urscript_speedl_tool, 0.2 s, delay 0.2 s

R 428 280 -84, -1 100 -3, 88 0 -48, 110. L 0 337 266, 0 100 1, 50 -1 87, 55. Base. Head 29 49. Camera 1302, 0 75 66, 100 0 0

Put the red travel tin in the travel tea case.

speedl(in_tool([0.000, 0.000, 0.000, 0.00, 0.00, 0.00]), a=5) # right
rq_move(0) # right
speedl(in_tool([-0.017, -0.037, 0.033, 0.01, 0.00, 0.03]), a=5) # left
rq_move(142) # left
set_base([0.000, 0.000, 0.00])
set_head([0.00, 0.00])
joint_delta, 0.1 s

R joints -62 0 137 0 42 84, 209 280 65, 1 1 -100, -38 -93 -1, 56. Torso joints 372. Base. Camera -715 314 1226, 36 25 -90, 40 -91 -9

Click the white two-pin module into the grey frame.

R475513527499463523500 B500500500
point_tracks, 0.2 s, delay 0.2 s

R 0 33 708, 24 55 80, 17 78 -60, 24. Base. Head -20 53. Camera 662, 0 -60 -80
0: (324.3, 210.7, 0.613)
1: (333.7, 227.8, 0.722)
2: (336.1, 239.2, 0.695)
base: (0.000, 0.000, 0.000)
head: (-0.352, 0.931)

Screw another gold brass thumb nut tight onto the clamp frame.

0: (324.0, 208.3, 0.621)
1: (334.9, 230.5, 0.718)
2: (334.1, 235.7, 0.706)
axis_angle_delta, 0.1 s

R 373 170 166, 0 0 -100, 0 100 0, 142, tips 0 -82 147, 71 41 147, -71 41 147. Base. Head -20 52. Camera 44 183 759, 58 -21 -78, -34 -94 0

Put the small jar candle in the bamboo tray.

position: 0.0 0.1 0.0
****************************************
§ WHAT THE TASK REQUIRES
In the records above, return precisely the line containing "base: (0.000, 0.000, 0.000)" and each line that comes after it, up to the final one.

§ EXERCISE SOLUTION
base: (0.000, 0.000, 0.000)
head: (-0.352, 0.931)

Screw another gold brass thumb nut tight onto the clamp frame.

0: (324.0, 208.3, 0.621)
1: (334.9, 230.5, 0.718)
2: (334.1, 235.7, 0.706)
axis_angle_delta, 0.1 s

R 373 170 166, 0 0 -100, 0 100 0, 142, tips 0 -82 147, 71 41 147, -71 41 147. Base. Head -20 52. Camera 44 183 759, 58 -21 -78, -34 -94 0

Put the small jar candle in the bamboo tray.

position: 0.0 0.1 0.0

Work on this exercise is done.